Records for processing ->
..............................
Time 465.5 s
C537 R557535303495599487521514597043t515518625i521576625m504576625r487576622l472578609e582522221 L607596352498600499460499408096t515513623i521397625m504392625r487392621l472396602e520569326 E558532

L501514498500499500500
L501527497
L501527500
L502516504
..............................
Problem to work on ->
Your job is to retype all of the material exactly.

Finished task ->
Time 465.5 s
C537 R557535303495599487521514597043t515518625i521576625m504576625r487576622l472578609e582522221 L607596352498600499460499408096t515513623i521397625m504392625r487392621l472396602e520569326 E558532

L501514498500499500500
L501527497
L501527500
L502516504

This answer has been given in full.